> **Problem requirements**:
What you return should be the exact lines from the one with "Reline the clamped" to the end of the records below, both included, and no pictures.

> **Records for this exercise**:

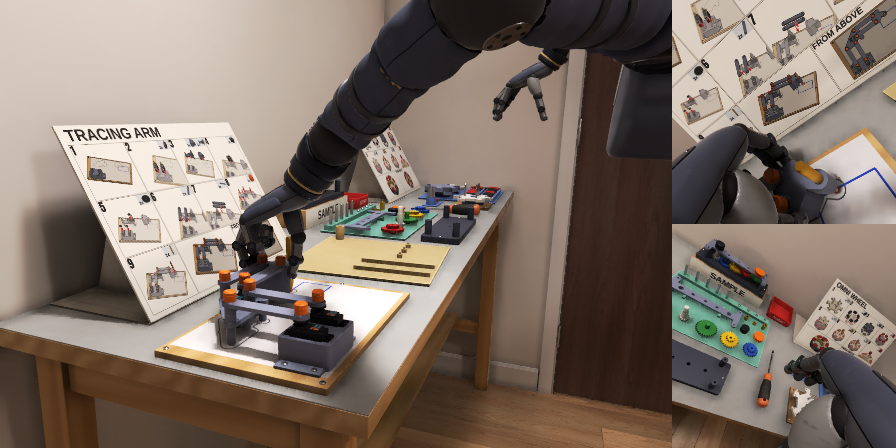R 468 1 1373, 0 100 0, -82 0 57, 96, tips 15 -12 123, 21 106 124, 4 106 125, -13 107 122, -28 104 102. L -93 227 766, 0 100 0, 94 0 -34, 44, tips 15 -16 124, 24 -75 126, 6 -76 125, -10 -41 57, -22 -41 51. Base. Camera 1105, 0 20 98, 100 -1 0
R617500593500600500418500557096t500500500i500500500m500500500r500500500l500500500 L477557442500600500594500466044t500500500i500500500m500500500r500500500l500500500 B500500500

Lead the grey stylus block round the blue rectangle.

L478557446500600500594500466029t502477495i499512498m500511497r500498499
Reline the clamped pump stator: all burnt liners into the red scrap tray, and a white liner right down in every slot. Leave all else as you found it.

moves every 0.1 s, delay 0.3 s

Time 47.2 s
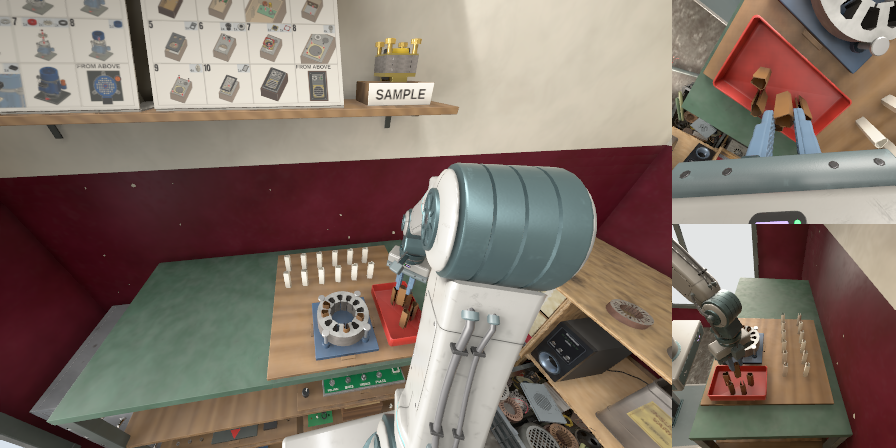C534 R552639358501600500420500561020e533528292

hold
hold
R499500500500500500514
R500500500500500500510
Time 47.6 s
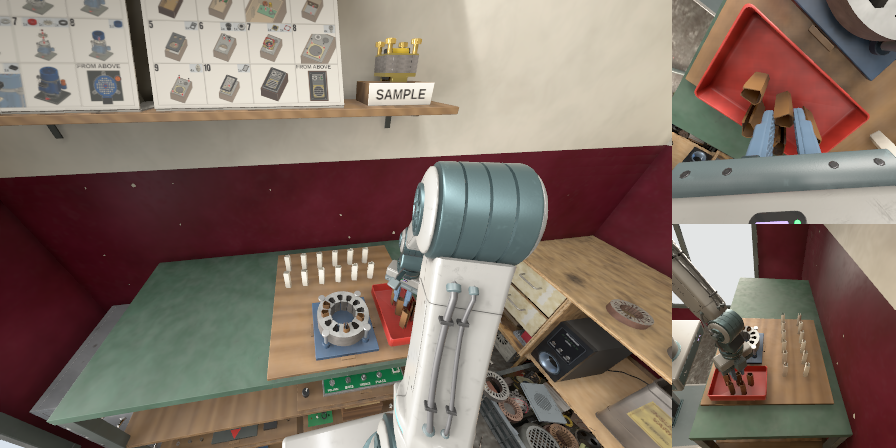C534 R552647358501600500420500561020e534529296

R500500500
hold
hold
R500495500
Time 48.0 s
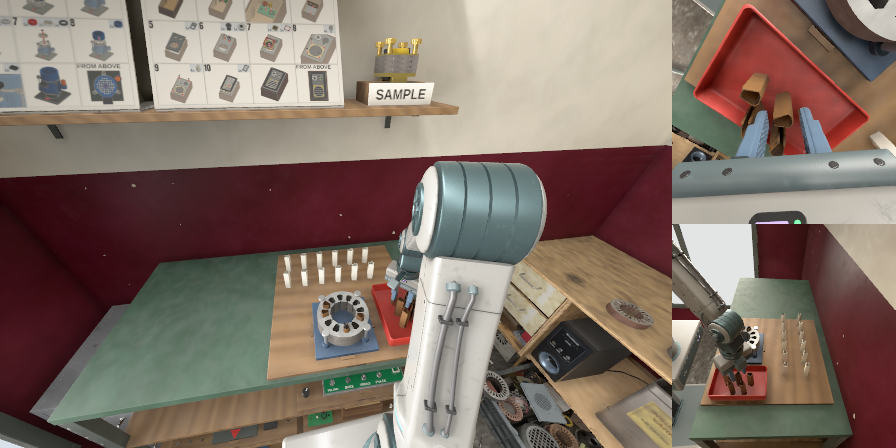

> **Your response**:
Reline the clamped pump stator: all burnt liners into the red scrap tray, and a white liner right down in every slot. Leave all else as you found it.

moves every 0.1 s, delay 0.3 s

Time 47.2 s
C534 R552639358501600500420500561020e533528292

hold
hold
R499500500500500500514
R500500500500500500510
Time 47.6 s
C534 R552647358501600500420500561020e534529296

R500500500
hold
hold
R500495500
Time 48.0 s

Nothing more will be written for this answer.